PEI

P.E.I. groups call for new sex-ed curriculum in open letter

Three wellness and women's groups in P.E.I. have sent an open letter to the provincial government calling for a new, up-to-date sexual-education curriculum across the Island.

Some parts date back more than 2 decades, they say

Jillian Kilfoil, left, and Jane Ledwell say parts of P.E.I.'s sex-ed curriculum date back as far as 1988. (Kerry Campbell/CBC)

Three wellness and women's groups in P.E.I. have sent an open letter to the provincial government calling for a new, up-to-date sexual-education curriculum across the Island.

The letter, signed by PEERS Alliance, Women's Network PEI and the P.E.I. Advisory Council on the Status of Women, says parts of the current curriculum haven't been changed since 1995 or even earlier.

The effort was spurred by the Ontario government's recent decision to roll back its sex-ed curriculum to the 1998 version, Women's Network executive director Jillian Kilfoil told Mainstreet P.E.I. guest-host Kerry Campbell.
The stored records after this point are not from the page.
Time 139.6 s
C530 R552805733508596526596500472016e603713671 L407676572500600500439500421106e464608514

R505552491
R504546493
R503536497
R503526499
"Many people were outraged to see what was happening in Ontario without realizing we have a very out-of-date curriculum here in P.E.I."

Family Life curriculum 

The letter cites the curriculum of Family Life Education — an elective course offered to Grade 10 students — to show how long it has been since the course material was updated. 

The course's curriculum predates the legalization of same-sex marriage, human rights protection for gender identity and gender expression, in-province abortion access and changing trends with sexually transmitted and blood-borne infections (STBBIs), the letter says — not to mention the proliferation of the internet.

"Parts of the curriculum are exactly the same as they were when I took Family Life Education in 1988," Ledwell said.

Kinley Dowling's song Microphone and its video are the basis for some new sex-ed resources that will launch this fall. (Christopher Ball/Jenna MacMillan)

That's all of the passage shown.